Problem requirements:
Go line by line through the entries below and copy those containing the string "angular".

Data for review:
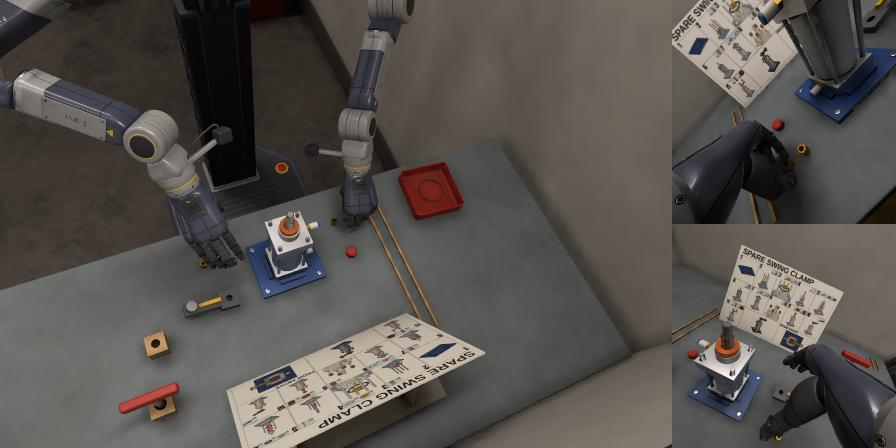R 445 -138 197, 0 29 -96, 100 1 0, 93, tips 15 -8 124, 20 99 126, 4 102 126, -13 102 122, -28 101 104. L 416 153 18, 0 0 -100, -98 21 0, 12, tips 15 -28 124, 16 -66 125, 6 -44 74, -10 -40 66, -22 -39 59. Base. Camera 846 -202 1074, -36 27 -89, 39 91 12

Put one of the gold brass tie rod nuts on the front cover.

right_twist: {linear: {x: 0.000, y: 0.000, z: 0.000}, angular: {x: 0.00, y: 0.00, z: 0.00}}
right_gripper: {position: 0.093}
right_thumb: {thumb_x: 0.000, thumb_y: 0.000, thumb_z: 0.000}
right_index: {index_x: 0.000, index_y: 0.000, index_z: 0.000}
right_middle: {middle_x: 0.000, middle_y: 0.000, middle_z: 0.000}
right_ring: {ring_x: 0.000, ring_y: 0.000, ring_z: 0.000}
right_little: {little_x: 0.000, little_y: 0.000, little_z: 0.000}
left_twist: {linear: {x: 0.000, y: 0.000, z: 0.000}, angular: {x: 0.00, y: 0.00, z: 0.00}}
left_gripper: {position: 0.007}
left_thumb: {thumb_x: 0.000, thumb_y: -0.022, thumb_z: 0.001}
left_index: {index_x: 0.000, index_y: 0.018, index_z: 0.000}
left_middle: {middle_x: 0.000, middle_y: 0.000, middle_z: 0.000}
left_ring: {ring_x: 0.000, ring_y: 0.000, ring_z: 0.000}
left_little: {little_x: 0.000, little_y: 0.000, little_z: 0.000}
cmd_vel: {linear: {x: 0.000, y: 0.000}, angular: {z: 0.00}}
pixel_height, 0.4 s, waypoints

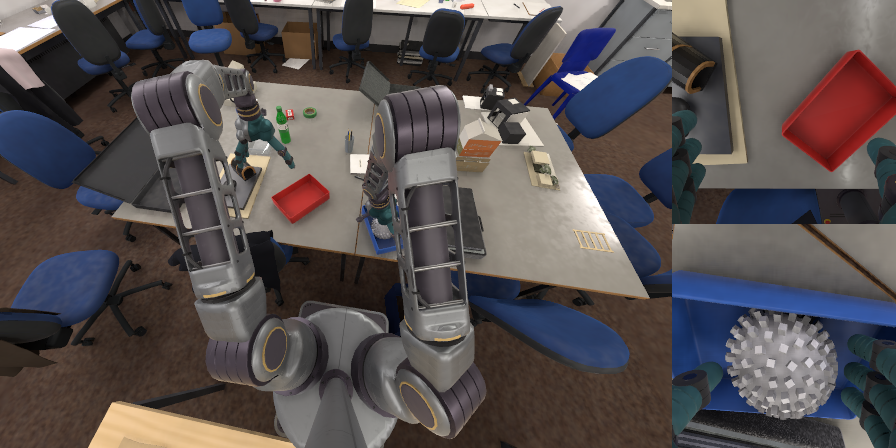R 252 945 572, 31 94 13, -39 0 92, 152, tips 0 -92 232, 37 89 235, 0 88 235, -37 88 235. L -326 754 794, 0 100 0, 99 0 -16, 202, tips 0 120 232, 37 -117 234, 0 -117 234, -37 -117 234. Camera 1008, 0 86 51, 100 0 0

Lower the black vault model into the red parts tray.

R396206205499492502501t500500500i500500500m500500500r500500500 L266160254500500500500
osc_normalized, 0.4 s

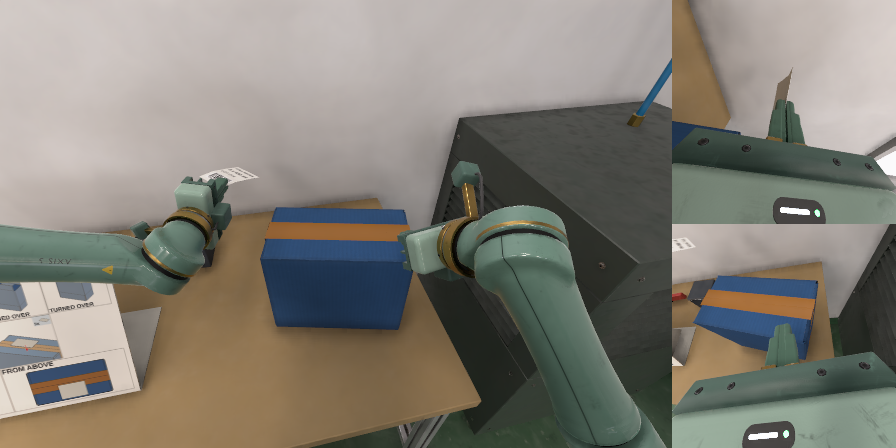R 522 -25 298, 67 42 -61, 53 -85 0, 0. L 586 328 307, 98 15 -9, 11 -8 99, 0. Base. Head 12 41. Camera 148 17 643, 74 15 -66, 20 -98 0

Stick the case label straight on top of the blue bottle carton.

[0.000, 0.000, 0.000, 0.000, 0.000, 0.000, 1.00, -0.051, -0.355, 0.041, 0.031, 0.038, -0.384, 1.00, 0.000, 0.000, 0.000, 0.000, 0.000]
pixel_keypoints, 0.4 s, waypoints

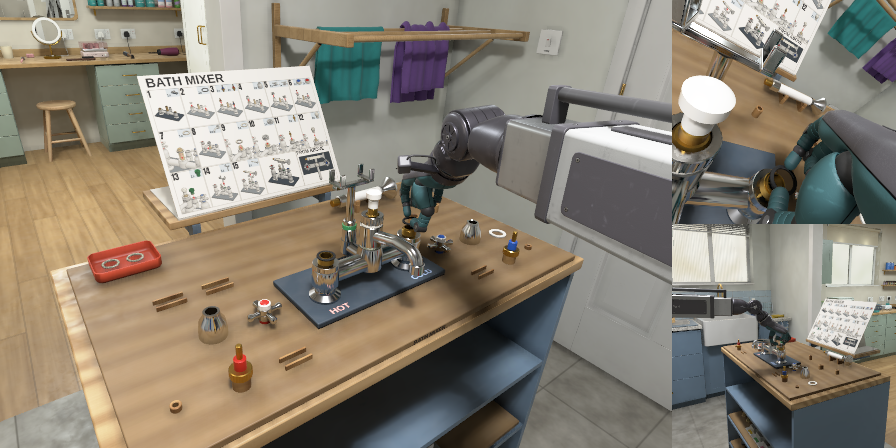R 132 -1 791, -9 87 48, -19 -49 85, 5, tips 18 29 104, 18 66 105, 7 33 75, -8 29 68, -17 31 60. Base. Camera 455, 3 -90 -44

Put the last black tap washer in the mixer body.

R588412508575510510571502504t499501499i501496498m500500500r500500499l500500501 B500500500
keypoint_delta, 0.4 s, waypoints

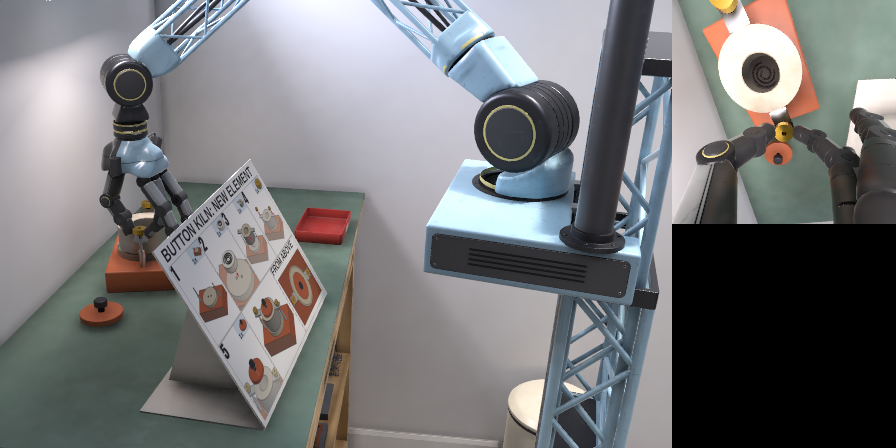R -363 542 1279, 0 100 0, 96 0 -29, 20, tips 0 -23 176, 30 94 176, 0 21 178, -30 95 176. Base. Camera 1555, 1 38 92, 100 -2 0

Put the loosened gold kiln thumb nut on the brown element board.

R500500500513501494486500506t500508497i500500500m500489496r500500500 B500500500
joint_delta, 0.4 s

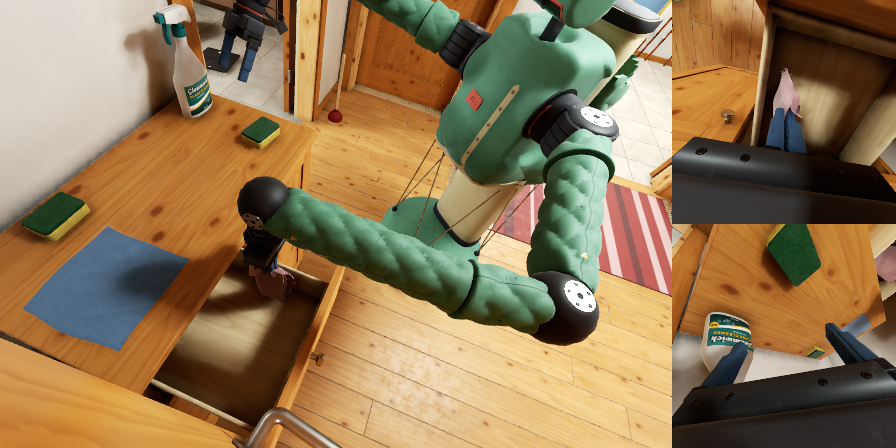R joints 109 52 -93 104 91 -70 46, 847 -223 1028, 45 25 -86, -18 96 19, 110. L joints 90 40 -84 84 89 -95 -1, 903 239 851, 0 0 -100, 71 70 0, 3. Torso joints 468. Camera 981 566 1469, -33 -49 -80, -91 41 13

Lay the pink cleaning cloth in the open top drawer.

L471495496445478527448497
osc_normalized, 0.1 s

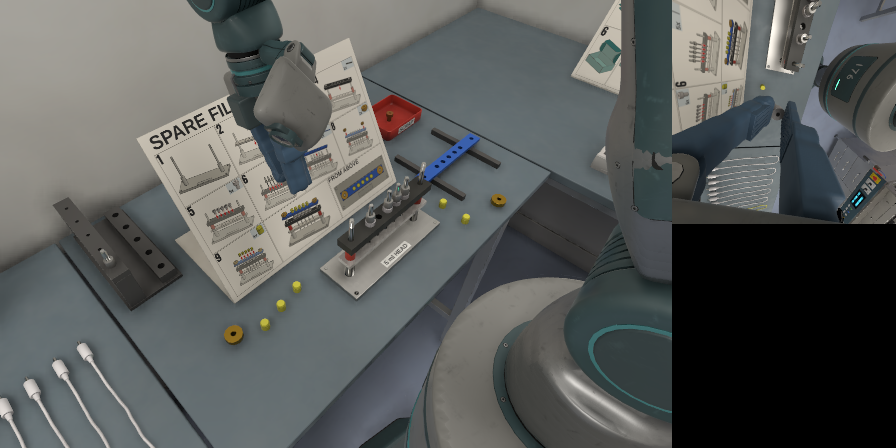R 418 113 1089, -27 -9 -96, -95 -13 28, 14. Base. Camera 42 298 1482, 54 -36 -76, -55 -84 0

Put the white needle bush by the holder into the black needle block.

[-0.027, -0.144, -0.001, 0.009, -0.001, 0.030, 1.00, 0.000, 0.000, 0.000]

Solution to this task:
right_twist: {linear: {x: 0.000, y: 0.000, z: 0.000}, angular: {x: 0.00, y: 0.00, z: 0.00}}
left_twist: {linear: {x: 0.000, y: 0.000, z: 0.000}, angular: {x: 0.00, y: 0.00, z: 0.00}}
cmd_vel: {linear: {x: 0.000, y: 0.000}, angular: {z: 0.00}}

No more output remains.